At this point on the recording Kit dissolves into fits of uncontrollable laughter, dragging me down with her. "I wanted to go on doing it — but it wasn't allowed!"

And that's how I will choose to remember her — that irrepressible energy and life force and that irresistibly infectious laughter.


And some memories of Kit's earlier years:

In an article Childhood Memories of a 90-Year Old, Kit described her unusual delivery into this world in a home for unmarried mothers. In Kit's words she was "watched by an audience of medical students lying face down on the glass roof of the delivery room. What an entrance! Small wonder that the theatre was destined to play a large part in my life!" It should be added that Kit had two married parents. The venue was chosen for medical reasons!

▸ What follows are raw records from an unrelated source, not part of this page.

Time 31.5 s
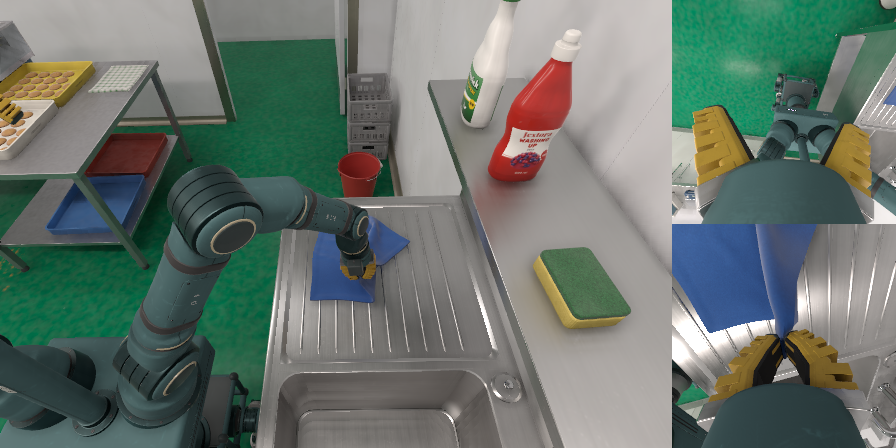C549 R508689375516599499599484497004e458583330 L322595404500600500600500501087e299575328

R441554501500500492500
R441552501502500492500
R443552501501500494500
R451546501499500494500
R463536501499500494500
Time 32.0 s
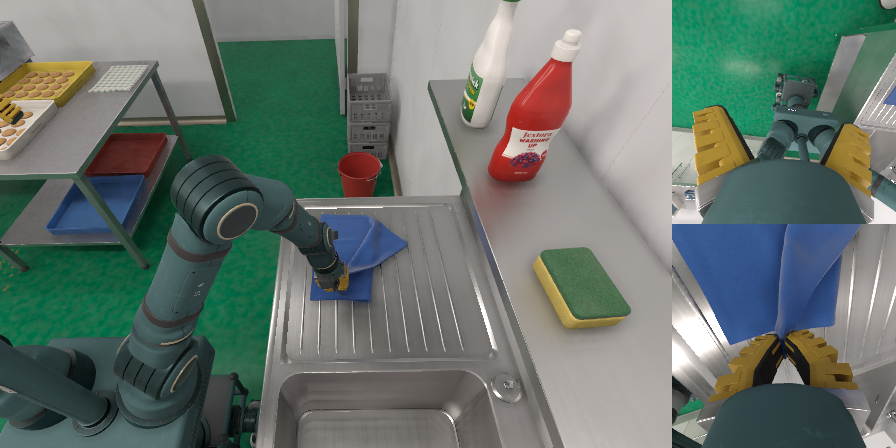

From a PlayBack reminiscence for Reading, Writing and 'Rithmetic: Early Memories of School:
"One day, as lessons were about to begin, it was discovered that I did not have my slate pencil. Apparently this was a crime of such magnitude that I was pulled out in front of the class, my knickers were taken down and I was very publicly spanked: I was aged about 4. The really sad thing about this shameful episode is that I truly believed my crime to be of such enormity that I was unable to tell anyone about it!"

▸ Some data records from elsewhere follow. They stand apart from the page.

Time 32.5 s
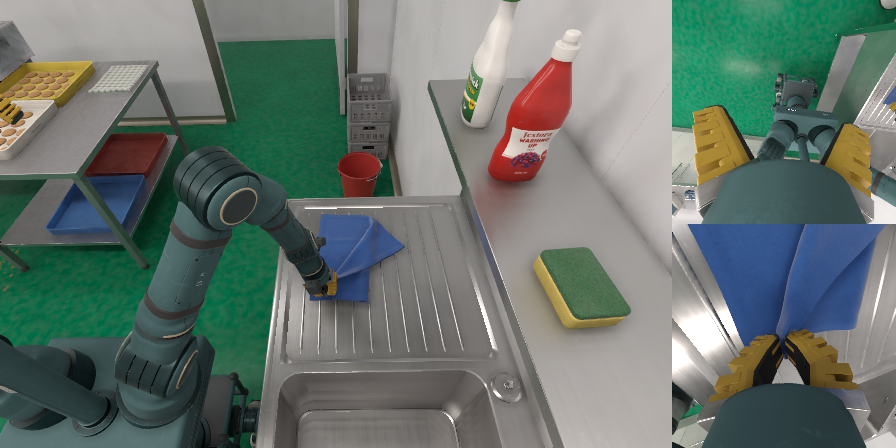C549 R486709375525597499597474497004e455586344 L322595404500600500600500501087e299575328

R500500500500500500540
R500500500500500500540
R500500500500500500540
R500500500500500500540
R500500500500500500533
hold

In an article A Cosseted Kid, Kit recalled her experience of early ballet lessons and that she was "a big disappointment, due in no small measure to being intimidated by the prowess of a little girl of my age called Peggy Hookham. Not surprising in retrospect, since Peggy Hookham became Margot Fonteyn in adulthood, receiving international renown and adulation until her untimely death. I was removed from the class and no further attempt was made to introduce me into the ballet scene".